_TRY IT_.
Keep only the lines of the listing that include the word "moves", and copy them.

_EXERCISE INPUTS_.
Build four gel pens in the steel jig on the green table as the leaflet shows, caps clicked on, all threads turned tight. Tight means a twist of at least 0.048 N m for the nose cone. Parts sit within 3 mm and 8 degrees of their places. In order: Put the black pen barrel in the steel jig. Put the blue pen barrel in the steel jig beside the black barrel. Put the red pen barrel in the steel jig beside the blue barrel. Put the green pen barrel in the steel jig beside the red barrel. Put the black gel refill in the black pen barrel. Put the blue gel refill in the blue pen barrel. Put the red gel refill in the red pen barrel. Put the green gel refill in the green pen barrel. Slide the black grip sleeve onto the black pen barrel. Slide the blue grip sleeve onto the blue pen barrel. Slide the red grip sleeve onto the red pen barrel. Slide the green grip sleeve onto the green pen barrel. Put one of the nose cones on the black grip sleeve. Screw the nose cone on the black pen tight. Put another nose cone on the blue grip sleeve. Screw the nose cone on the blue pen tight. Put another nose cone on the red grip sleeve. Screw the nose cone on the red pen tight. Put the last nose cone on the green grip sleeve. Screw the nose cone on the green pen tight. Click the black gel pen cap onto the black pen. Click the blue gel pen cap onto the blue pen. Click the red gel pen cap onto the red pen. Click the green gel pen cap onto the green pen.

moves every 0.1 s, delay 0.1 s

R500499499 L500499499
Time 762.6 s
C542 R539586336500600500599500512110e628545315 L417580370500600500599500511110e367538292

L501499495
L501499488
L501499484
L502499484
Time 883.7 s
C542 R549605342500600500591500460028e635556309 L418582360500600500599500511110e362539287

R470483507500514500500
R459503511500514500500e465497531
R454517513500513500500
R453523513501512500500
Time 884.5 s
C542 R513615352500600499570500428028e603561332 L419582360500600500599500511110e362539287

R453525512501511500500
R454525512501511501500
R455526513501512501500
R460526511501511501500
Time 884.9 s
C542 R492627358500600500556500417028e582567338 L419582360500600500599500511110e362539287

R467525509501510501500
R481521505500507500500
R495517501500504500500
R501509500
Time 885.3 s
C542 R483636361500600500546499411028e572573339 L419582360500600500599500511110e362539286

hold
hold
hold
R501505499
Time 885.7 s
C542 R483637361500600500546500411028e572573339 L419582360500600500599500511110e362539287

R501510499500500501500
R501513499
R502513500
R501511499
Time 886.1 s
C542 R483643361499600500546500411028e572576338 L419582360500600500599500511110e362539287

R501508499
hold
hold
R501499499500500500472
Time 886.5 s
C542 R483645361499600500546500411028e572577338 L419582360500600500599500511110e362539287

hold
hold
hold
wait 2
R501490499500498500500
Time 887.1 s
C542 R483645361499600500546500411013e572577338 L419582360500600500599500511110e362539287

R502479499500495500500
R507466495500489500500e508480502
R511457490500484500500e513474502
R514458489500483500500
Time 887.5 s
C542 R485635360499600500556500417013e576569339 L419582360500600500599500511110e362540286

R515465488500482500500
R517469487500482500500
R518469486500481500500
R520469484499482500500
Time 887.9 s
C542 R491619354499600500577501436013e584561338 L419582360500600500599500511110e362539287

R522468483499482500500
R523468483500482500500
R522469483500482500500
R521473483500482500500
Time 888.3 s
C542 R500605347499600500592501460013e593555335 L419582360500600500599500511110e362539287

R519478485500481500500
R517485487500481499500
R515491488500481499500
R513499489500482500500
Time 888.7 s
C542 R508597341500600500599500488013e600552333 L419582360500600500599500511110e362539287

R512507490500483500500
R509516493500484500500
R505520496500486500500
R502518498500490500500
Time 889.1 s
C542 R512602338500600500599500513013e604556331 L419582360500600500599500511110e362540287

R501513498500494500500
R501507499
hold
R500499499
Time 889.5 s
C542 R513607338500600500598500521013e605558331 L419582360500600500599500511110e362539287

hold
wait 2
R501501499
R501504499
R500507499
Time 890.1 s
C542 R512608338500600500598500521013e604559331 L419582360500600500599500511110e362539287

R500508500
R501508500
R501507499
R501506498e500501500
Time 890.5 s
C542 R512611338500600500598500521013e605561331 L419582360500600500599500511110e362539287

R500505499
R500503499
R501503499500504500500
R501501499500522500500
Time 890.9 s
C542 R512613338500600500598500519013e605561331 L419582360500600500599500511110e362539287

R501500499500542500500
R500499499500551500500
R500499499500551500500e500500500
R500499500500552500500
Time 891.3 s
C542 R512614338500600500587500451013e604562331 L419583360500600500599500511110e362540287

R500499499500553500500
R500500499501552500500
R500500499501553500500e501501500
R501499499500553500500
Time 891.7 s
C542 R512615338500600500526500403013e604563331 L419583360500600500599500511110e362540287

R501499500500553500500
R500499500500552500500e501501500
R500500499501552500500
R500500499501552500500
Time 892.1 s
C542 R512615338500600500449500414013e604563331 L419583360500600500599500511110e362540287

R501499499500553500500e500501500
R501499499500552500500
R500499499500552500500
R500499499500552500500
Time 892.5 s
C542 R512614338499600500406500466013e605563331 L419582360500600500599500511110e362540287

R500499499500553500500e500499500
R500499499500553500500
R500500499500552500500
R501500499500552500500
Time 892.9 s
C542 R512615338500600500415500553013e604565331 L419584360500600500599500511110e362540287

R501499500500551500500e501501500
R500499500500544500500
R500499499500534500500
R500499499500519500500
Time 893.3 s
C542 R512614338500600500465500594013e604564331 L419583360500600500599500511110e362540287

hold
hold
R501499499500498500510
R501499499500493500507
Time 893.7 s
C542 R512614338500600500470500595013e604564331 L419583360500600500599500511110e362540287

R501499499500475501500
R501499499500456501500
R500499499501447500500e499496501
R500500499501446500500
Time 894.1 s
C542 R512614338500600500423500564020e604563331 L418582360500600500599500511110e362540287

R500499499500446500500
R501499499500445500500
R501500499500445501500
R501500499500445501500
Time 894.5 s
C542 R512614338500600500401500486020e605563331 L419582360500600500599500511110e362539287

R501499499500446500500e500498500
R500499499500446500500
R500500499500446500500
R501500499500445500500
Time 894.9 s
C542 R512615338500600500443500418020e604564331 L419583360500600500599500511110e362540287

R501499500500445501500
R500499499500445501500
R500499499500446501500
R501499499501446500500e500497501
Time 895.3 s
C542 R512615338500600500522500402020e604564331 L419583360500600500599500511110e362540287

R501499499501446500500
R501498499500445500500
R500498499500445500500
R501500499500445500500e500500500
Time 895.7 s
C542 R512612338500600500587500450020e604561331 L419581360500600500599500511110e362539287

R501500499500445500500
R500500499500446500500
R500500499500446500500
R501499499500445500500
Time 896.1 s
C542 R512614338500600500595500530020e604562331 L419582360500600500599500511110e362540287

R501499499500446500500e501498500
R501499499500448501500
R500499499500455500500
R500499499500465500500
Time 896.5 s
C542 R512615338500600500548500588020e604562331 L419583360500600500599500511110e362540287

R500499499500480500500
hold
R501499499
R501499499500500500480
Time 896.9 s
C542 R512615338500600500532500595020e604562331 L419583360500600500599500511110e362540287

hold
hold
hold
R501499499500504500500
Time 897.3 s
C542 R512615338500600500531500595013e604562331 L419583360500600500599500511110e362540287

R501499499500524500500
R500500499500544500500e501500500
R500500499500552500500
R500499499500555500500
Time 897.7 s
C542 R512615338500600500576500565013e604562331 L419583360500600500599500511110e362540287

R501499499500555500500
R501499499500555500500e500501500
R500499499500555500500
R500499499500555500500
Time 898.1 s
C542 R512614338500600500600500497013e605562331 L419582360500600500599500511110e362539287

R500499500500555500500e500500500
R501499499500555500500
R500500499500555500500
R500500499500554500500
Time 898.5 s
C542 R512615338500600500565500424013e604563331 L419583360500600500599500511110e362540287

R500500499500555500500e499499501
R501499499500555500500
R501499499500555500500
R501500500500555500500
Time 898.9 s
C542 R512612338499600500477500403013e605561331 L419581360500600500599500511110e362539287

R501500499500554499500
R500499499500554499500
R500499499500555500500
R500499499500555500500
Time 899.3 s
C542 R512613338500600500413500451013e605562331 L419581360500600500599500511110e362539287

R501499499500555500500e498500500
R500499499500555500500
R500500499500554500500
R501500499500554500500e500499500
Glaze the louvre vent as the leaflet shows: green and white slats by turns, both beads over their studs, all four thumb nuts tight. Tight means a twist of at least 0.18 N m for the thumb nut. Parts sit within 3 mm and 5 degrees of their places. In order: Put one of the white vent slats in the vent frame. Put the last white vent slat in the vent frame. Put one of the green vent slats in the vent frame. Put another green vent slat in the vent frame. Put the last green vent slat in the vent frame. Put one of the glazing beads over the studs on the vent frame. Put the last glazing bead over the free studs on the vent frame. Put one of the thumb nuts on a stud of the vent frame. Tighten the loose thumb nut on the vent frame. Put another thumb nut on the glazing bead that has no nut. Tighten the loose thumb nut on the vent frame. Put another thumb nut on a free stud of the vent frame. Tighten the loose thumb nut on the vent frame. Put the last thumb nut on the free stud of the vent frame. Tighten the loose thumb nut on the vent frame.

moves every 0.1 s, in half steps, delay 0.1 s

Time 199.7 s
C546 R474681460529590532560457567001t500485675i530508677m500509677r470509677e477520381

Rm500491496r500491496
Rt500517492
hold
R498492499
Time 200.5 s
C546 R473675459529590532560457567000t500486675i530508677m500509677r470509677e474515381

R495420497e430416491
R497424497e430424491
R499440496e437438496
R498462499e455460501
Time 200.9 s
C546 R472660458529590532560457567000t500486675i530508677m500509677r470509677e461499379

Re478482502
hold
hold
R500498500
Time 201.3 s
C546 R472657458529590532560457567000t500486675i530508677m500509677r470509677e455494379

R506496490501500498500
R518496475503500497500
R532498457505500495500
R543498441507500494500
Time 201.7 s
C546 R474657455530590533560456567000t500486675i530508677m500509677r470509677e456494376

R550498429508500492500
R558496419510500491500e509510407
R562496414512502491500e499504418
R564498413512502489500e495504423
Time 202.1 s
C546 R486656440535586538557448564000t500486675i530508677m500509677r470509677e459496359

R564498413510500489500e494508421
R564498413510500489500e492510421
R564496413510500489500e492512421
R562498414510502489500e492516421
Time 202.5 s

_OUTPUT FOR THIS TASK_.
moves every 0.1 s, delay 0.1 s
moves every 0.1 s, in half steps, delay 0.1 s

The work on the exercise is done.